– Рабочее.
– Товарищи говорили, что вы слишком рано вернулись к труду. Может быть вам нужен более продолжительный отдых?
– Надеюсь, что обойдется. Во всяком случае без дела я кисну. Работа для меня лучшее лекарство.
– Отрадно это слышать, – на удивление по-доброму улыбнулся Сталин. Что поколебало подозрения Фрунзе в причастности его к попытке убийства.
– А что там произошло во время операции? – поинтересовался Бухарин. – Доходили нехорошие слухи.
– Отравление хлороформом по вине анестезиолога, что повлекло клиническую смерть. – тем же нейтральным голосом ответил Михаил Васильевич.
– Как смерть? – удивился Троцкий.
– В течение примерно трех минут я был мертв. Дыхания не было и сердце не билось. Но врачи сумели откачать.
– Получается, что вы заново родились Михаил Васильевич. – произнес Рыков. – Поздравляю.
– И как оно, вернутся с того света? – по-деловому спросил Томский. – Мне говорили, что люди видят какой-то свет и трубу.
– У меня ничего подобного не было. Я словно стоял рядом со своим телом и смотрел на то, как врачи суетятся. Даже время запомнил на часах в операционной. После того, как пришел в себя и надиктовал свои наблюдения, врачи их полностью подтвердили. В том числе и время – с точностью до минуты.
В помещение повисла тишина.
– А Бог? Вы его видели?
– Нет. Бога я не наблюдал. Вероятно, к атеистам он не приходит, – криво улыбнулся Фрунзе. – Операция прошла успешно. Сейчас мне прописаны только диета да прогулки на свежем воздухе. Если все сложится, то через полгода и вспоминать будет не о чем. Но что мы все обо мне? Давайте к делу.
Все покивали.
О самоубийстве супруги никто говорить не стал. Знали, как Михаил Васильевич ее любил и не хотели теребить свежую рану. Во всяком случае открыто.
– Грядет XIV съезд. – подал голос Рыков. – И мы хотим узнать о состоянии вооруженных сил революции. Мы полагали, что с отчетом выступит Климент. Но раз вы сами оправились, то вам и карты в руки. Справитесь?

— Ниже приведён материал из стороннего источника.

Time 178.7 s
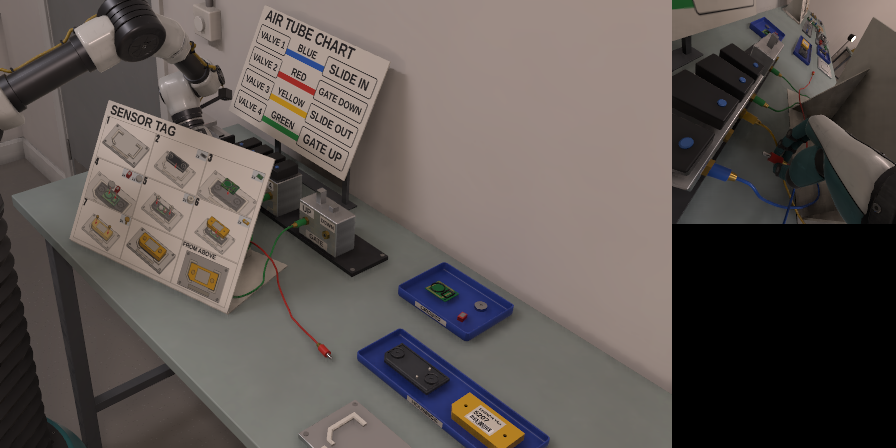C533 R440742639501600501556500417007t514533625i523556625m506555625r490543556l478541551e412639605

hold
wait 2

– Справлюсь. – кивнул Фрунзе.
– Как вы видите ситуацию, Михаил Васильевич?
– Кратко?
– Если можно.
– Двояко. С одной стороны, если завтра на нас нападет даже Польша, то на этом революция и закончится. Мы просто не в состоянии противостоять хоть сколь-либо серьезным армиям. В войсках полнейшая разруха и бардак. С другой стороны, завтра Польша не нападет. И послезавтра тоже. Все так устали от Империалистической войны, что лет десять у нас на приведения армии в порядок вполне имеется. Может даже больше. Во всяком случае – без большой войны. А малые конфликты мы уж как-нибудь погасим даже тем, что есть.
– Вздор! – рявкнул Троцкий, но его придержал за плечо Зиновьев и он замолчал, надувшись. А потом спросил у Фрунзе:
– Почему вы так считаете?
– Что именно?
– Почему армия наша не боеспособна?
– Армия – это не просто вооруженные люди. Армия – это структура с четкой иерархией, субординацией и дисциплиной, без которой она превращается в толпу. Толпой управлять можно. Но на митинге. Однако война – не митинг. Это серьезная профессиональная деятельность, требующая от каждого бойца как можно более высокой квалификации. Как во время войны, так и в мирное время. И так – на каждом уровне. Армия – это большой завод с очень сложным и рискованным производством. А у нас она сейчас напоминает анархическую вольницу, наполовину пьяную, наполовину уголовную. Да, сейчас уже что-то сделано, но ситуация пока еще плачевная донельзя.
– Мы победили в гражданской! – взвизгнул Троцкий.
– И это – бесспорно. Но почему?
– Потому что у революции была лучше армия!
– Нет. Потому что мы все были едины. – произнес Фрунзе, подняв правую руку и сжав ее в кулак. – Пока мы едины – мы непобедимы! Но сил у нас было очень мало. Настолько, что даже Владимир Ильич сам не верил, что наша коммуна продержится дольше французской. Наша победа заключалась в нашем единстве и раздоре в стане белых. Если бы у них появился крепкий лидер с трезвой программой, он бы смахнул нас не глядя. Как незначительную помеху. Но его, к счастью не нашлось. И мы передавили их всех по одному. А ведь белые – это огрызки старых царских войск. Войск, которых считали одними из самых бестолковых в Империалистическую войну. Хуже них, наверное, только итальянцы ославились да австрийцы. Как мне говорили, французы царскому экспедиционному корпусу даже оружие свое давать не хотели, считая, что те нормально не разберутся с ним.
– Это смешно! – фыркнул Троцкий, но развивать тему не стал.